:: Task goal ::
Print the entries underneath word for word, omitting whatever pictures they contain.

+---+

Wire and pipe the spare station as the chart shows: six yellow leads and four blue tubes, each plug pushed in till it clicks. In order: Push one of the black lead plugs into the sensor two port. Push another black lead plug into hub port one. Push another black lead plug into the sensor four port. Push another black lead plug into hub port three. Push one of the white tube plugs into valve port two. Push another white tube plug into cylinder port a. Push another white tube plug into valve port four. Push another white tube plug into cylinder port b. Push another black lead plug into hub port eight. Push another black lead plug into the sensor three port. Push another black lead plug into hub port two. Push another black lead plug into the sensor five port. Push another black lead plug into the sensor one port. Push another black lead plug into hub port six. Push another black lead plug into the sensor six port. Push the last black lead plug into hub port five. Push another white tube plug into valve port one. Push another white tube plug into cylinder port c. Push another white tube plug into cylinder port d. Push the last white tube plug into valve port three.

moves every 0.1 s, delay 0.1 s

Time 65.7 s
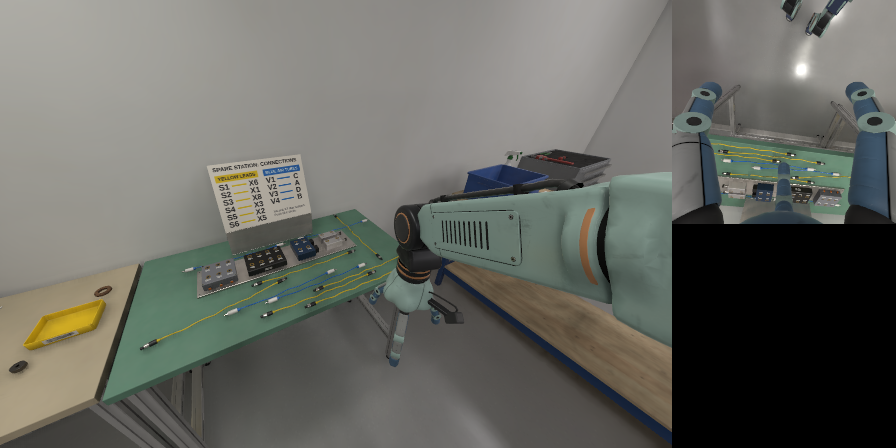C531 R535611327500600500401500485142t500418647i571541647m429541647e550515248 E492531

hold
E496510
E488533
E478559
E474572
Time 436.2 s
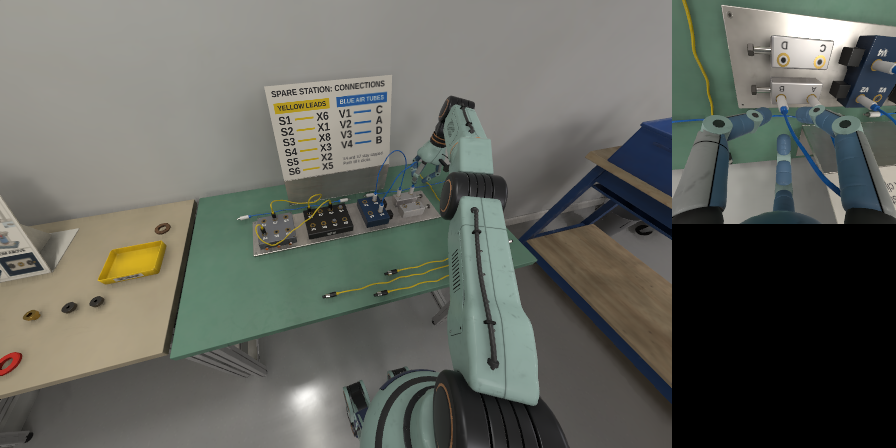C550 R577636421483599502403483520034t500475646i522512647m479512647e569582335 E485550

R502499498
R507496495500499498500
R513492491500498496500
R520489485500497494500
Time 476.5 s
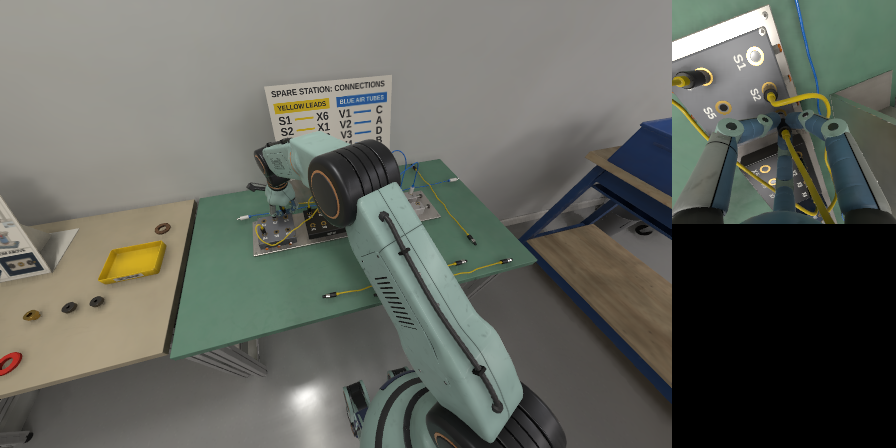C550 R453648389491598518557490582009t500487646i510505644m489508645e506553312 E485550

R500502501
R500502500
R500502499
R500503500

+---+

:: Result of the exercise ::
Wire and pipe the spare station as the chart shows: six yellow leads and four blue tubes, each plug pushed in till it clicks. In order: Push one of the black lead plugs into the sensor two port. Push another black lead plug into hub port one. Push another black lead plug into the sensor four port. Push another black lead plug into hub port three. Push one of the white tube plugs into valve port two. Push another white tube plug into cylinder port a. Push another white tube plug into valve port four. Push another white tube plug into cylinder port b. Push another black lead plug into hub port eight. Push another black lead plug into the sensor three port. Push another black lead plug into hub port two. Push another black lead plug into the sensor five port. Push another black lead plug into the sensor one port. Push another black lead plug into hub port six. Push another black lead plug into the sensor six port. Push the last black lead plug into hub port five. Push another white tube plug into valve port one. Push another white tube plug into cylinder port c. Push another white tube plug into cylinder port d. Push the last white tube plug into valve port three.

moves every 0.1 s, delay 0.1 s

Time 65.7 s
C531 R535611327500600500401500485142t500418647i571541647m429541647e550515248 E492531

hold
E496510
E488533
E478559
E474572
Time 436.2 s
C550 R577636421483599502403483520034t500475646i522512647m479512647e569582335 E485550

R502499498
R507496495500499498500
R513492491500498496500
R520489485500497494500
Time 476.5 s
C550 R453648389491598518557490582009t500487646i510505644m489508645e506553312 E485550

R500502501
R500502500
R500502499
R500503500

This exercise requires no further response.